– Прошу вас, не вставайте, – отчетливо и учтиво произнес Карвер, но во взбудораженном мозгу Девайна эта учтивость обрела зловещее сходство с учтивостью бандита, направившего на вас пистолет.

– Сядьте, пожалуйста, мистер Девайн, – сказал Карвер, – и, с позволения миссис Бенкс, я последую вашему примеру. Я должен объяснить свой приход. По-видимому, вы подозревали, что я – знаменитый взломщик.

– Подозревал, – мрачно ответил Девайн.

– Как вы правильно заметили, – сказал Карвер, – не всегда легко отличить осу от пчелы.

После паузы он продолжал:

– Что до меня, я – одно из более полезных, хотя и в равной степени несносных насекомых. Я сыщик и сюда пришел, чтобы выяснить, не возобновил ли свою деятельность преступник, именующий себя Майклом Лунатиком. Он специализировался на краже драгоценностей, а сейчас обокрали Бичвуд-Хаус, и, судя по анализам, это его работа. Дело не только в отпечатках пальцев, но и в маскировке – той самой, которой он пользовался, когда был арестован последний раз, а также, по-видимому, и в других случаях. Вы, наверно, слышали об этой простой, но удачной выдумке: он надевал рыжую бороду и большие очки в роговой оправе.

Опал Бенкс в ужасе рванулась вперед.

– Это оно! – вскричала она. – Это лицо, которое я видела! Большие очки, рыжая косматая борода, как у Иуды. Я думала, что это привидение.

– Такое же самое привидение видела и служанка в Бичвуд-Хаусе, – сухо сказал Карвер.

Он положил какие-то бумаги и свертки на стол и начал их бережно разворачивать.
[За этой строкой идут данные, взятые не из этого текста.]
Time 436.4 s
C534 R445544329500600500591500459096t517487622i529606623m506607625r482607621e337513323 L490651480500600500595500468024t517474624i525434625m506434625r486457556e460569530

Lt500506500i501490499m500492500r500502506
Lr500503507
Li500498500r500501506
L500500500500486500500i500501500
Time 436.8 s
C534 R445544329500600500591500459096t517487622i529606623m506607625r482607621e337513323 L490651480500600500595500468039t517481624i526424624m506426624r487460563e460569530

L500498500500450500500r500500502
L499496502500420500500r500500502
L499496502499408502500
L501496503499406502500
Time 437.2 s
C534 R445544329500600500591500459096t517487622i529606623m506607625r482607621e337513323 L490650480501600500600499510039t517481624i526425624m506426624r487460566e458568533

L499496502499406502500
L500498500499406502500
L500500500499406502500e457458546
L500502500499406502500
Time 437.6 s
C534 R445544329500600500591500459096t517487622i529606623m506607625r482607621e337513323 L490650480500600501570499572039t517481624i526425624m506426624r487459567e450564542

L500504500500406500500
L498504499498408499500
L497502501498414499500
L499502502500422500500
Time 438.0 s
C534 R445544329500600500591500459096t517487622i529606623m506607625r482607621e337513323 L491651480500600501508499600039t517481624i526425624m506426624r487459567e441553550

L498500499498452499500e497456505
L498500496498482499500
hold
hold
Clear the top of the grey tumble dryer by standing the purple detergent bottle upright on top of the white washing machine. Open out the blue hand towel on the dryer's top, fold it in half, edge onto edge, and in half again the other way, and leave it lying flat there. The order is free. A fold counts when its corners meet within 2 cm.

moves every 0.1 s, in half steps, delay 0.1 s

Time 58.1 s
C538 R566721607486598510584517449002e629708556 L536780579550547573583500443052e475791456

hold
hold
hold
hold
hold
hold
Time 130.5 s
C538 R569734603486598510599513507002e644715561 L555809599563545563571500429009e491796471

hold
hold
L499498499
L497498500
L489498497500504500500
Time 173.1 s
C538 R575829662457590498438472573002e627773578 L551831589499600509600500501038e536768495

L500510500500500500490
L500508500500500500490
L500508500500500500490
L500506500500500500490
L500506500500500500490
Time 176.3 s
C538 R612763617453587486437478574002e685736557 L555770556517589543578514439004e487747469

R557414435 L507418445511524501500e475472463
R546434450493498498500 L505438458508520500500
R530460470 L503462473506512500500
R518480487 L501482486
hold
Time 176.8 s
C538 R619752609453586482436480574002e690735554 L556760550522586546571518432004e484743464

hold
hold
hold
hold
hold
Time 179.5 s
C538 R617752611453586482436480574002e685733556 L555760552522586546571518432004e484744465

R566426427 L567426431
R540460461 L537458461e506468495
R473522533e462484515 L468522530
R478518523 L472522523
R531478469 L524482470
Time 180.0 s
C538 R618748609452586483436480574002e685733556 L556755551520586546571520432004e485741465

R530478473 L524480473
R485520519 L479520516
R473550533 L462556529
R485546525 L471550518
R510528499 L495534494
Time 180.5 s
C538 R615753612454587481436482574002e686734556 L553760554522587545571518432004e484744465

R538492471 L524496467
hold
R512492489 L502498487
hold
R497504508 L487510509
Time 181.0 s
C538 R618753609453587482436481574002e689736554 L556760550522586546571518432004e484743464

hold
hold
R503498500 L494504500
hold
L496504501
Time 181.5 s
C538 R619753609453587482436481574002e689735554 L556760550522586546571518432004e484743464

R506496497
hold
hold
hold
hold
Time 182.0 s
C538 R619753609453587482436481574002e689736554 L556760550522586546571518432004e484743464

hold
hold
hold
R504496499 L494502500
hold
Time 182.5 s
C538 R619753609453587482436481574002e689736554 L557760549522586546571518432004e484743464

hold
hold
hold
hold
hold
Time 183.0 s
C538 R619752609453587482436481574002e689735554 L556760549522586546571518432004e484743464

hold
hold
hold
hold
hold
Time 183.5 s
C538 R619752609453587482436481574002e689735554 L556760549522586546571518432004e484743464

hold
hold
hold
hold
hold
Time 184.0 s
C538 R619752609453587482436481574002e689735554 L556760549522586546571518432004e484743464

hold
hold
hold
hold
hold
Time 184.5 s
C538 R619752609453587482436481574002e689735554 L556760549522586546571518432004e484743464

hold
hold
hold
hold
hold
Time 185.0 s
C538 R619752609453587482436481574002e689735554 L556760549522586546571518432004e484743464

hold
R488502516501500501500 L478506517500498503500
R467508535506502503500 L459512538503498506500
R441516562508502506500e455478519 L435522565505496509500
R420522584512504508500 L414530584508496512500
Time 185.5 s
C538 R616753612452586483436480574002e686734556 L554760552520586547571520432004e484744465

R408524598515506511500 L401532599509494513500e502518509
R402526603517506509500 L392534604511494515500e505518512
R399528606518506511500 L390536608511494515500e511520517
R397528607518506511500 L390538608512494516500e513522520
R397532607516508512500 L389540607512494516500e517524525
– Как я сказал, – продолжал он, – меня прислали сюда для того, чтобы разузнать о преступных планах Майкла Лунатика. Вот почему я заинтересовался пчелами и поселился у мистера Смита.

Воцарилось молчание, и затем Девайн промолвил:

– Вы действительно хотите сказать, что этот милый старичок…

– Считали же вы, мистер Девайн, – улыбнулся Карвер, – что улей моя ширма. Почему бы и ему не выбрать такую?

Девайн мрачно кивнул, и сыщик склонился к своим бумагам.

– Я подозревал Смита и хотел без него осмотреть его вещи. Поэтому я поддержал любезное предложение Бенкса.

Обыскивая дом, я обнаружил кое-какие любопытные предметы, которые странно видеть в доме престарелого сельского жителя, интересующегося только пчелами. Вот один из них.

Из развернутого пакета он извлек волосатый предмет почти алого цвета такие бутафорские бороды носят в любительских спектаклях. Рядом с ней лежали тяжелые очки в роговой оправе.

Но я наткнулся на одну вещь, которая имеет более непосредственное отношение к этому дому и оправдывает мое сегодняшнее вторжение. Это записка. В ней указаны названия и предположительная стоимость драгоценностей, владельцы которых живут в вашей местности. Сразу же после тиары леди Пулмен стоит изумрудное ожерелье миссис Бенкс.

Миссис Бенкс, которая до сих пор созерцала нашествие посетителей в надменном замешательстве, при этих словах насторожилась. Ее лицо сразу постарело лет на десять и стало гораздо осмысленнее. Но не успела она вымолвить и слова, как Джон стремительно поднялся во весь рост.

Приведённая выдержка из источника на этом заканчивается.